Metabolite essentiality elucidates robustness of Escherichia coli metabolism

Pan-Jun Kim *,, Dong-Yup Lee ‡,§,¶,, Tae Yong Kim *,§,, Kwang Ho Lee *,§,¶,**, Hawoong Jeong *,†,‡,††, Sang Yup Lee *,‡,§,¶,‡‡,††, Sunwon Park ‡,
PMCID: PMC1947999  PMID: 17698812

Abstract

Complex biological systems are very robust to genetic and environmental changes at all levels of organization. Many biological functions of Escherichia coli metabolism can be sustained against single-gene or even multiple-gene mutations by using redundant or alternative pathways. Thus, only a limited number of genes have been identified to be lethal to the cell. In this regard, the reaction-centric gene deletion study has a limitation in understanding the metabolic robustness. Here, we report the use of flux-sum, which is the summation of all incoming or outgoing fluxes around a particular metabolite under pseudo-steady state conditions, as a good conserved property for elucidating such robustness of E. coli from the metabolite point of view. The functional behavior, as well as the structural and evolutionary properties of metabolites essential to the cell survival, was investigated by means of a constraints-based flux analysis under perturbed conditions. The essential metabolites are capable of maintaining a steady flux-sum even against severe perturbation by actively redistributing the relevant fluxes. Disrupting the flux-sum maintenance was found to suppress cell growth. This approach of analyzing metabolite essentiality provides insight into cellular robustness and concomitant fragility, which can be used for several applications, including the development of new drugs for treating pathogens.
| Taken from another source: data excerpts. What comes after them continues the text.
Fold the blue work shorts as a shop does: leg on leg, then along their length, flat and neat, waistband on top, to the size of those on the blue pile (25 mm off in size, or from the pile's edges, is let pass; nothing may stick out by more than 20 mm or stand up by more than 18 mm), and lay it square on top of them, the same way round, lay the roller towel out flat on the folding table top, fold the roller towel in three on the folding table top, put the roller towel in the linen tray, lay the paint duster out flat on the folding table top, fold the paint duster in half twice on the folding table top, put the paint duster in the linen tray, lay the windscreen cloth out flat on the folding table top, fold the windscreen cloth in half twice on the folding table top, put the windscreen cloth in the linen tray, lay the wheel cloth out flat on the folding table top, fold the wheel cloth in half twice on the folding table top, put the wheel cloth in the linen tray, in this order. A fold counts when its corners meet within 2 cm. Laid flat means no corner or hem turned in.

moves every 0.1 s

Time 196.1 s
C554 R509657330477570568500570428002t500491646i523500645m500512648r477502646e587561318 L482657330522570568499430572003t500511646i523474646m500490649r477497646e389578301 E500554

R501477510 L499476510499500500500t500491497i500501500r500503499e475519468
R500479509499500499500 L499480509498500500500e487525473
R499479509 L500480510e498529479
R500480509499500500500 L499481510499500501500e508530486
Keywords: cellular robustness, flux-sum, metabolic networks


Availability of the complete genome sequences for well characterized organisms has led to the reconstruction of genome-scale metabolic networks, which represent a complex web of metabolites and their interconversions catalyzed by the gene products. Robustness, the inherent property of metabolic networks, enables the maintenance of cellular functions under various internally and externally perturbed conditions. This robustness has been experimentally demonstrated such that even the disruption of a considerable portion of genes could not affect the cell viability (1, 2). Although studies on the topological and functional properties of metabolic networks have achieved much progress (36), they still provide only a limited understanding of metabolic robustness. The conventional attempt to study such robustness relies on the identification of the genes or reactions indispensable to a cell. However, universal metabolic pathways across species, such as the tricarboxylic acid (TCA) cycle or glycolytic pathways, have relatively few lethal reactions (1, 7). This fact indicates that the more important a reaction is, the higher is the chance to have a backup pathway (7). Thus, the functionally important reactions are not necessarily lethal, and this point places a limitation to the reaction-centric approach with studying lethality by observing the gene deletion effects. In this regard, we have investigated the interplay between cellular robustness and the underlying metabolism from the metabolite point of view, and how the robustness can be accomplished at the level of the metabolites, which are the fundamental entities (4, 8) generated, consumed, and recycled by the metabolic processes. Constraints-based flux analysis was carried out under various genotypic and environmental conditions by using the genome-scale Escherichia coli metabolic model consisting of 762 metabolites and 932 biochemical reactions (913) (see Materials and Methods).

Results

Characterization and in Vivo Validation of Metabolite Essentiality.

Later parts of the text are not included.